From 41e562ebc22d3e4dfc444e14b579236b82e08b1f Mon Sep 17 00:00:00 2001
From: ridiculousfish <corydoras@ridiculousfish.com>
Date: Sun, 13 Oct 2013 13:26:52 -0700
Subject: [PATCH] Clean up redirection parsing in the tokenizer.

---
 tokenizer.cpp | 166 ++++++++++++++++++++++++++++++++------------------
 1 file changed, 106 insertions(+), 60 deletions(-)
diff --git a/tokenizer.cpp b/tokenizer.cpp
index 1ef0bf5dc..8a6fe58a8 100644
--- a/tokenizer.cpp
+++ b/tokenizer.cpp
@@ -50,7 +50,7 @@ segments.
 /**
    Error string for when trying to pipe from fd 0
 */
-#define PIPE_ERROR _( L"Can not use fd 0 as pipe output" )
+#define PIPE_ERROR _( L"Cannot use stdin (fd 0) as pipe output" )
 
 /**
    Characters that separate tokens. They are ordered by frequency of occurrence to increase parsing speed.

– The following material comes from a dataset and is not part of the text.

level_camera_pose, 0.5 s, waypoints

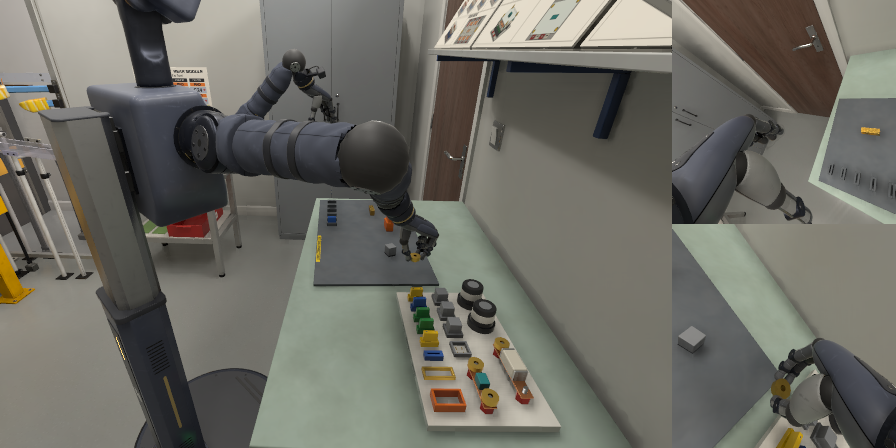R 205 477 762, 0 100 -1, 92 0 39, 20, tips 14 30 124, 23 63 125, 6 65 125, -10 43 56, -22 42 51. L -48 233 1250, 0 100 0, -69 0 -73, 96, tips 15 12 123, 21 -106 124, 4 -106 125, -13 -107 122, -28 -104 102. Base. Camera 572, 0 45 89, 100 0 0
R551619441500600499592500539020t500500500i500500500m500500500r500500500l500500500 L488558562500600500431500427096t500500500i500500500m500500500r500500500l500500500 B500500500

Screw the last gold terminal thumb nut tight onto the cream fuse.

@@ -435,66 +435,92 @@ static void read_comment(tokenizer_t *tok)
     tok->last_type = TOK_COMMENT;
 }
 
-/**
-   Read a FD redirection.
+/* Reads a redirection or an "fd pipe" (like 2>|) from a string. Returns how many characters were consumed. If zero, then this string was not a redirection.
+
+   Also returns by reference the redirection mode, and the fd to redirection.
 */
-static void read_redirect(tokenizer_t *tok, int fd)

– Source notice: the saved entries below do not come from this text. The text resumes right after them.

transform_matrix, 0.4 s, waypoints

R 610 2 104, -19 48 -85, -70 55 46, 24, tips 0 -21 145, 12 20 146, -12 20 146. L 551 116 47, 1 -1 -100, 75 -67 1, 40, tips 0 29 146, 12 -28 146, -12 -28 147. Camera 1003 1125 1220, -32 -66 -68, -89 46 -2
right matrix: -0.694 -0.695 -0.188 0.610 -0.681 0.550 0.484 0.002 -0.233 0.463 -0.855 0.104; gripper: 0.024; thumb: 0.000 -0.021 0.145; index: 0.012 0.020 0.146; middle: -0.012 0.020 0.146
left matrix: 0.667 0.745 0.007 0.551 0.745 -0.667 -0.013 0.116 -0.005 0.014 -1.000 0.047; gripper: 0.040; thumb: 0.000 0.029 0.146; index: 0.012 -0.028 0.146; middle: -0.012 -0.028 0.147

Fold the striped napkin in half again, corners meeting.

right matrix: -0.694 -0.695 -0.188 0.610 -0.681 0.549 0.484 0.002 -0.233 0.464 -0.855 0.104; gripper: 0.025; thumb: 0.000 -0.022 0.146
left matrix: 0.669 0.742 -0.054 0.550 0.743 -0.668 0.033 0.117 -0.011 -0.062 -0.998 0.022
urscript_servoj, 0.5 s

+static size_t read_redirection_or_fd_pipe(const wchar_t *buff, enum token_type *out_redirection_mode, int *out_fd)
 {
+    bool errored = false;
+    int fd = 0;
     enum token_type redirection_mode = TOK_NONE;
 
-    if ((*tok->buff == L'>') ||
-            (*tok->buff == L'^'))
+    size_t idx = 0;
+    
+    /* Determine the fd. This may be specified as a prefix like '2>...' or it may be implicit like '>' or '^'. Try parsing out a number; if we did not get any digits then infer it from the first character */
+    for (; iswdigit(buff[idx]); idx++)
     {
-        tok->buff++;
-        if (*tok->buff == *(tok->buff-1))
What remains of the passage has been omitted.